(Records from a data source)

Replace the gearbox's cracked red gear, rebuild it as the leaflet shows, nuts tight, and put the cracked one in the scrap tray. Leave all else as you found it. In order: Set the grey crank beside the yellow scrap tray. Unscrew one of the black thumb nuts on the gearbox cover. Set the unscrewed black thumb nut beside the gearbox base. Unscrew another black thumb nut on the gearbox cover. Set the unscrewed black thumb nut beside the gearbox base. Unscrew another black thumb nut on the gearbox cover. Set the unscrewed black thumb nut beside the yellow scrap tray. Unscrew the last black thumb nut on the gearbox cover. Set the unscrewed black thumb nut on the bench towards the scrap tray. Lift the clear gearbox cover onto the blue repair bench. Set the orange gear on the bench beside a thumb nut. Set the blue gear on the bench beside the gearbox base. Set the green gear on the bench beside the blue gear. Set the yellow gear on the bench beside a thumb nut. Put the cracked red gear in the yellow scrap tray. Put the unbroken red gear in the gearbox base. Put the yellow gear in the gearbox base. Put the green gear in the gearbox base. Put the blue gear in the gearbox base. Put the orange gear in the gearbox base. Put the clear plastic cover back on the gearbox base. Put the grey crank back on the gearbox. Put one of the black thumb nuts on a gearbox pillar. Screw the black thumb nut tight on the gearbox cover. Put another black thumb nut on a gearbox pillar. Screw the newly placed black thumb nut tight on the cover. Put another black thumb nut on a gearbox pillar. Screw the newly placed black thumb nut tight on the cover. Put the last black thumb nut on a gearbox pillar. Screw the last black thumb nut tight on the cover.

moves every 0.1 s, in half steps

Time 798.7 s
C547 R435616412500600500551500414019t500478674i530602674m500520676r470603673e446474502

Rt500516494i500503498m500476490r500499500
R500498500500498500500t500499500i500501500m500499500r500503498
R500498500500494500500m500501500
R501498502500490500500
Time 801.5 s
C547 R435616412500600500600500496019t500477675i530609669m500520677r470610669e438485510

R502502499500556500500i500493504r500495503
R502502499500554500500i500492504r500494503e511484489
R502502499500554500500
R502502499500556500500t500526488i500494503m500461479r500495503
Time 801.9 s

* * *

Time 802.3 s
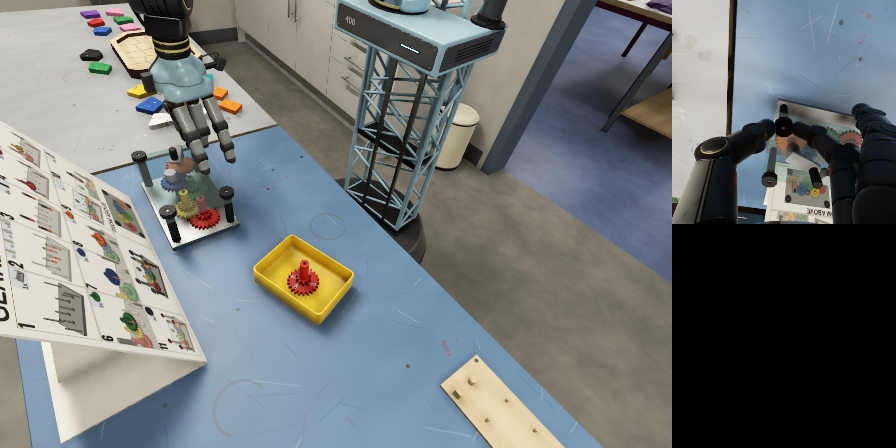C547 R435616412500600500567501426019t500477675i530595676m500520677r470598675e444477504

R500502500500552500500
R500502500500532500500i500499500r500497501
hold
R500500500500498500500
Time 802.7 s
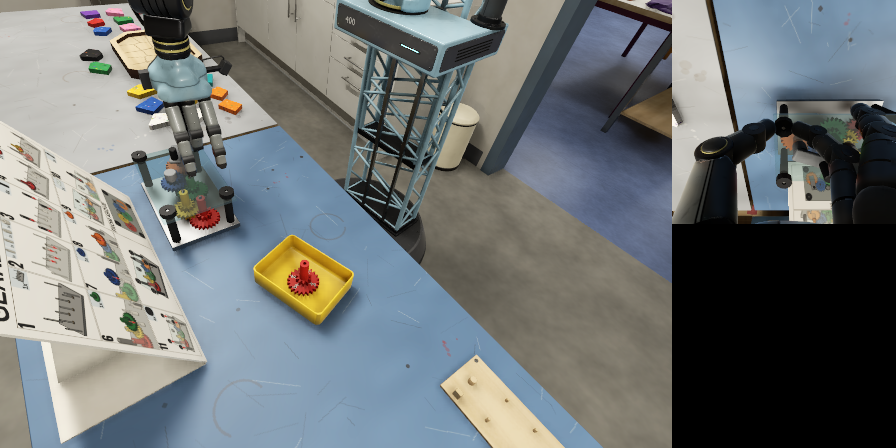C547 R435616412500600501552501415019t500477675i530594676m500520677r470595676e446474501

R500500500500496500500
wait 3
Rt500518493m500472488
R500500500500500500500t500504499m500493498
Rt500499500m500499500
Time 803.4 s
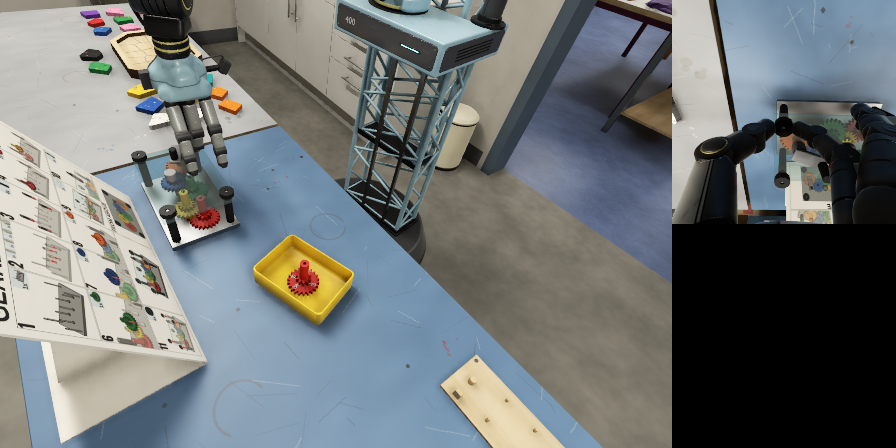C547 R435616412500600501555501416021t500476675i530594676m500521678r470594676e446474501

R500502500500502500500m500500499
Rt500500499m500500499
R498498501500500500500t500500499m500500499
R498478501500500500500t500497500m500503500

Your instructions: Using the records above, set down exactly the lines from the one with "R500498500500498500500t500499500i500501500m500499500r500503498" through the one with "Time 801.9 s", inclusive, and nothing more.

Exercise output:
R500498500500498500500t500499500i500501500m500499500r500503498
R500498500500494500500m500501500
R501498502500490500500
Time 801.5 s
C547 R435616412500600500600500496019t500477675i530609669m500520677r470610669e438485510

R502502499500556500500i500493504r500495503
R502502499500554500500i500492504r500494503e511484489
R502502499500554500500
R502502499500556500500t500526488i500494503m500461479r500495503
Time 801.9 s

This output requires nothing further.